Economists weigh who benefits in an AI-heavy economy

As artificial intelligence moves closer to taking over more economic tasks, two economists are arguing that the biggest open questions may not be technical, but distributive. In a recent interview, Alex Imas of Google DeepMind and the University of Chicago and Phil Trammell of Epoch and Stanford discussed what could remain scarce in a world shaped by AGI, and what that scarcity could mean for wages, profits, and taxation.

Their conversation focused on a central policy issue: if AI generates large new wealth, who should capture it, and how should that wealth be shared across workers, investors, and countries?

Imas said one likely source of lasting value is what he called the relational sector, meaning goods and services that people value in part because a human is directly involved. He pointed to examples such as live performance or hospitality, where the fact that a person is doing the work matters to consumers. In his view, even if automation makes many other goods abundant, human involvement itself could stay scarce.

That argument set up a broader question about whether human-to-human services could become a major part of the economy even if machines can eventually do nearly all physical production. The interview explored a possible split between a machine economy that produces most material goods and a human economy that serves preferences for human-made experiences.

Imas cautioned, however, that economists should be careful about making precise forecasts. He argued that individual predictions about labor markets and AI may be less useful than aggregated approaches such as prediction markets. He cited the large disagreement among economists when forecasting the labor market and said better data would improve the quality of economic planning.

He also drew on history, saying debates about automation and work have been going on for two centuries. He noted that David Ricardo foresaw both the benefits of industrialization and the risk of mass unemployment, but missed the way cheaper goods would create new demand and new kinds of jobs. For Imas, that example shows why outcomes under AI remain uncertain.
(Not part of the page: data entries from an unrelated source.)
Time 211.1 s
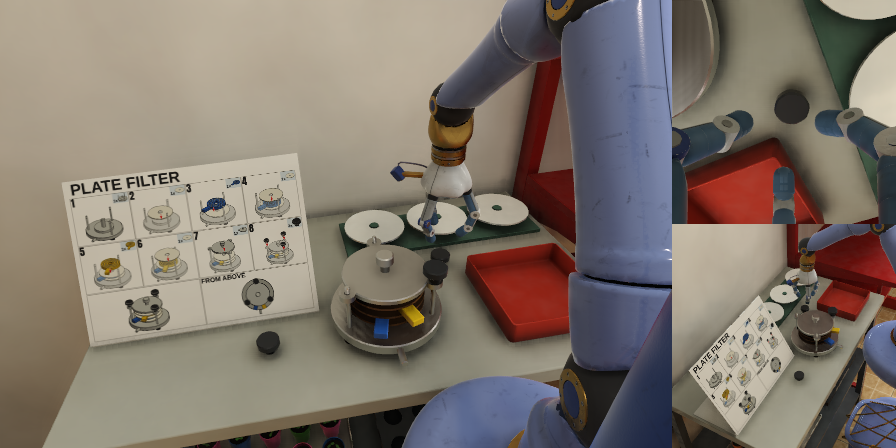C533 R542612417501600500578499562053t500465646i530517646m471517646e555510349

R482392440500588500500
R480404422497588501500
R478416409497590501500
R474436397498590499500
Trammell added that some parts of production may already be moving toward full automation, even if that shift is not always visible from the final product alone. He said economists should look down entire supply chains, not just at the final step, to understand how much labor still contributes to value. In some sectors, he said, the network-wide share of capital could eventually approach one if every stage can be automated and no human input is intrinsically valued.

But Trammell said the effects of that transition on the overall economy are not straightforward. If some sectors become fully automated while others retain a premium for human involvement, the result could be very different from a simple collapse in labor’s share.

The interview also touched on a longstanding economic puzzle. For decades, labor has received a little over 60 percent of national income in many advanced economies, with the rest going to capital owners. Imas said that stability has surprised economists, especially given the scale of industrial automation already in place. He noted that some researchers believe the labor share may be flatter than commonly thought once accounting changes are taken into account.

One reason the discussion matters for policymakers is that AI could change the basis for taxation and redistribution. If capital captures a larger slice of AI-driven output, governments may need to reconsider how they tax profits, ownership, and automated production, while also thinking about how countries outside the AI supply chain can participate in the gains.

The interview did not settle those questions, but it framed them as urgent. As AI advances, the economists suggested, the key issue may not only be how much wealth is created, but which parts of human labor remain valuable enough to command a premium, and how that value is distributed.